Hyperbolic functions are mathematical functions that are analogs of trigonometric functions. While trigonometric functions are based on a circle, hyperbolic functions are based on a hyperbola. The hyperbolic sine function, \( \sinh(x) \), is defined as \( \sinh(x) = \frac{e^x - e^{-x}}{2} \). Likewise, the hyperbolic cosine function, \( \cosh(x) \), is defined as \( \cosh(x) = \frac{e^x + e^{-x}}{2} \). Derived from these two, hyperbolic functions like the hyperbolic cotangent, \( \operatorname{coth}(x) \), and the hyperbolic cosecant, \( \operatorname{csch}(x) \), are defined as follows:

• \( \operatorname{coth}(x) = \frac{\cosh(x)}{\sinh(x)} \)
• \( \operatorname{csch}(x) = \frac{1}{\sinh(x)} \)

In various integration problems, these functions help describe the behavior of curves and areas where standard trigonometric functions might not apply.Utilizing hyperbolic identities, we can simplify and evaluate integrals expressed in terms of hyperbolic functions effectively.

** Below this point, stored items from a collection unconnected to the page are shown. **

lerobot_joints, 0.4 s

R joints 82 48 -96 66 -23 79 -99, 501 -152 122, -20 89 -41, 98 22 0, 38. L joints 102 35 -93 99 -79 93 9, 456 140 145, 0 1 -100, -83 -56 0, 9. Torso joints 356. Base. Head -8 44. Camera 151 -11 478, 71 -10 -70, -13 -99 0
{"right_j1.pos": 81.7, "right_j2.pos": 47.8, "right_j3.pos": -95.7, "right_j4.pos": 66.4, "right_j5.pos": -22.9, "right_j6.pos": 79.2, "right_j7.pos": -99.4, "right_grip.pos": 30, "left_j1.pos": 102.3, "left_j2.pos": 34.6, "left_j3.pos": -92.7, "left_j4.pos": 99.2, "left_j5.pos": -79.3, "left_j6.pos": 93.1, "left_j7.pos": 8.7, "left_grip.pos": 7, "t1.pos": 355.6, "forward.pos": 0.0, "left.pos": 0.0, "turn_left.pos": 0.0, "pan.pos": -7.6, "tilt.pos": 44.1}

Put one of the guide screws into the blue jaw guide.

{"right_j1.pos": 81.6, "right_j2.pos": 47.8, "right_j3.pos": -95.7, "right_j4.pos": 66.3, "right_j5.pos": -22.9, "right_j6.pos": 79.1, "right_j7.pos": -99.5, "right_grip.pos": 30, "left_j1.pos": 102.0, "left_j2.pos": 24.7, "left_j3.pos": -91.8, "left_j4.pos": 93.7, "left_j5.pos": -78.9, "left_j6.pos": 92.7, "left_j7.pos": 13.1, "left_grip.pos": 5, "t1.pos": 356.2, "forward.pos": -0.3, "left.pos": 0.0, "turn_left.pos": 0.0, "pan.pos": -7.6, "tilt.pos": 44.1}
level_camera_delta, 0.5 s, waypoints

The change of variables technique is a helpful method in calculus to simplify integrals. It involves substituting variables in an integral with more convenient ones. This technique is particularly useful when dealing with integrals involving complex expressions or functions. In our exercise, we encounter the integral \( \int \frac{\operatorname{csch}(\ln t) \operatorname{coth}(\ln t) \, dt}{t} \). By setting \( u = \ln t \), we change the variable from \( t \) to \( u \). This substitution transforms the differential \( dt \) to \( du = \frac{1}{t} \, dt \). Thus, the original integral becomes \( \int \operatorname{csch}(u) \operatorname{coth}(u) \, du \).Using this change, integrals that initially seem complex can be rewritten in simpler terms, making them easier to solve.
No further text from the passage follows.